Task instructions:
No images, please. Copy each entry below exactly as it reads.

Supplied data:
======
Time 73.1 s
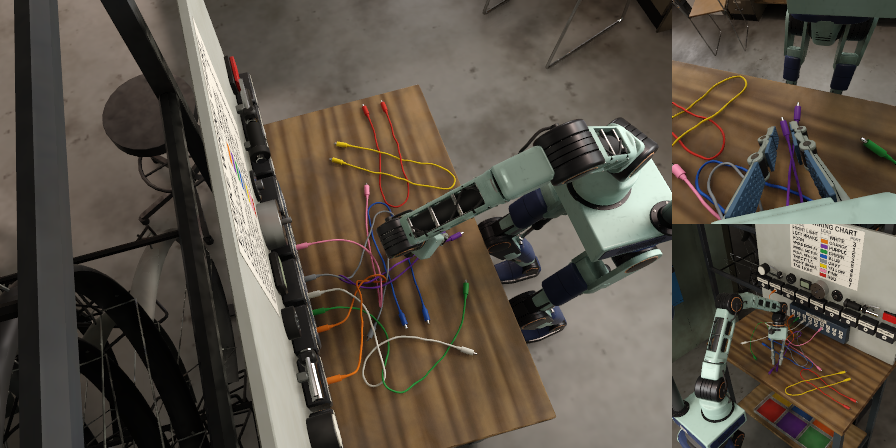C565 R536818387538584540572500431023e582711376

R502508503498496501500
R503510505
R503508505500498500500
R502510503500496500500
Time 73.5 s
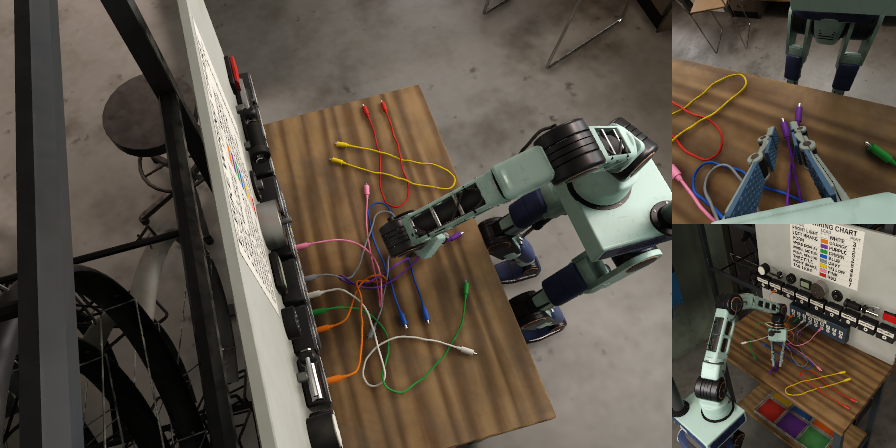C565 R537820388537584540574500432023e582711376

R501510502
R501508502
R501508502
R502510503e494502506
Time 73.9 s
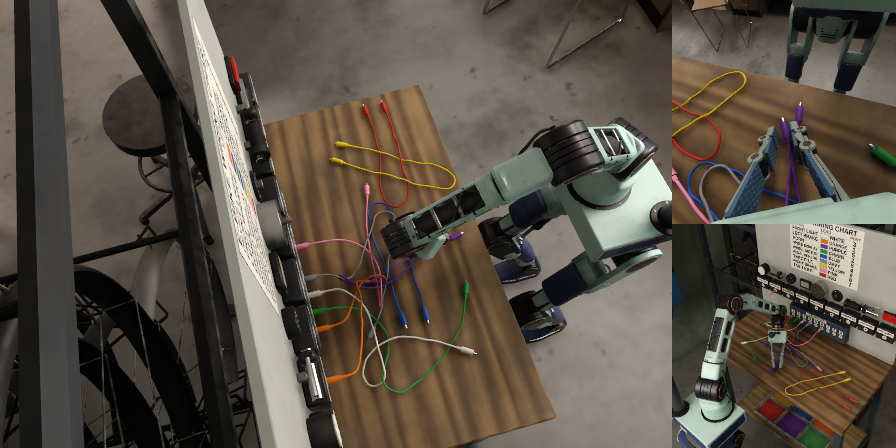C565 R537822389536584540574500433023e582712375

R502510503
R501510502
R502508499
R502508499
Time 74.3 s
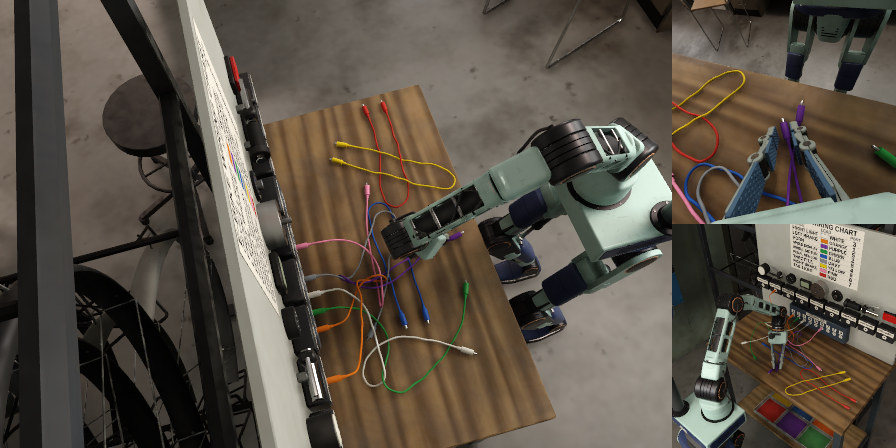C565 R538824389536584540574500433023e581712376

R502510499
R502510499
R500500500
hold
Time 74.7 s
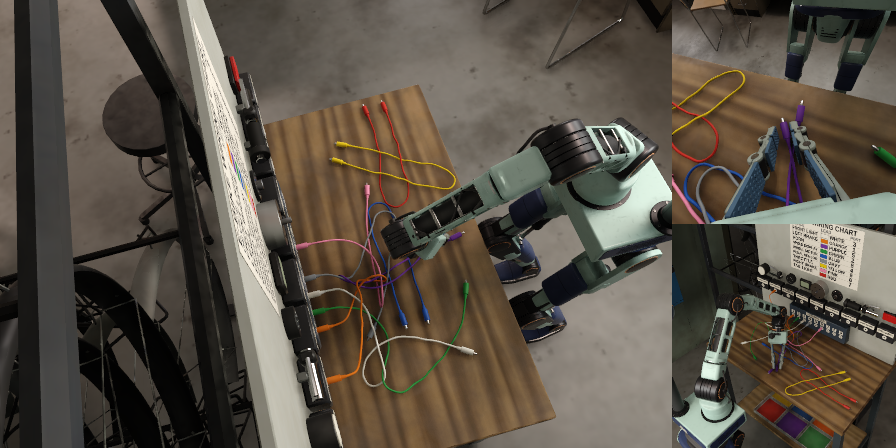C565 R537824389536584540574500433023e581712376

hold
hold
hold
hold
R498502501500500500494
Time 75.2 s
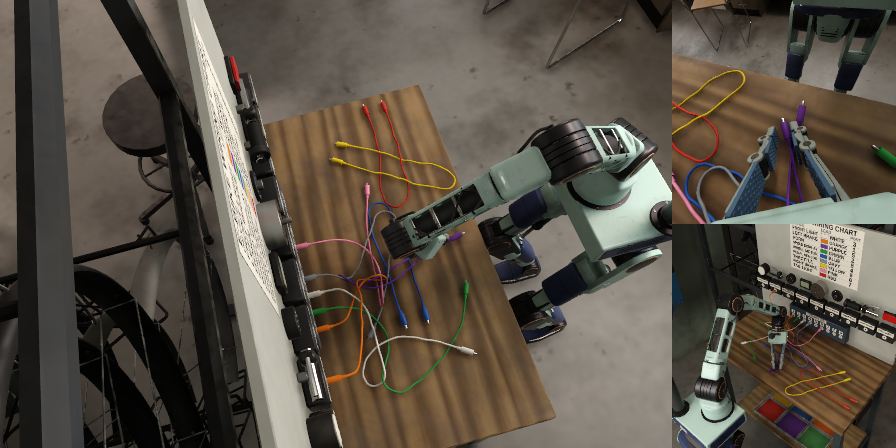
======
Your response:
Time 73.1 s
C565 R536818387538584540572500431023e582711376

R502508503498496501500
R503510505
R503508505500498500500
R502510503500496500500
Time 73.5 s
C565 R537820388537584540574500432023e582711376

R501510502
R501508502
R501508502
R502510503e494502506
Time 73.9 s
C565 R537822389536584540574500433023e582712375

R502510503
R501510502
R502508499
R502508499
Time 74.3 s
C565 R538824389536584540574500433023e581712376

R502510499
R502510499
R500500500
hold
Time 74.7 s
C565 R537824389536584540574500433023e581712376

hold
hold
hold
hold
R498502501500500500494
Time 75.2 s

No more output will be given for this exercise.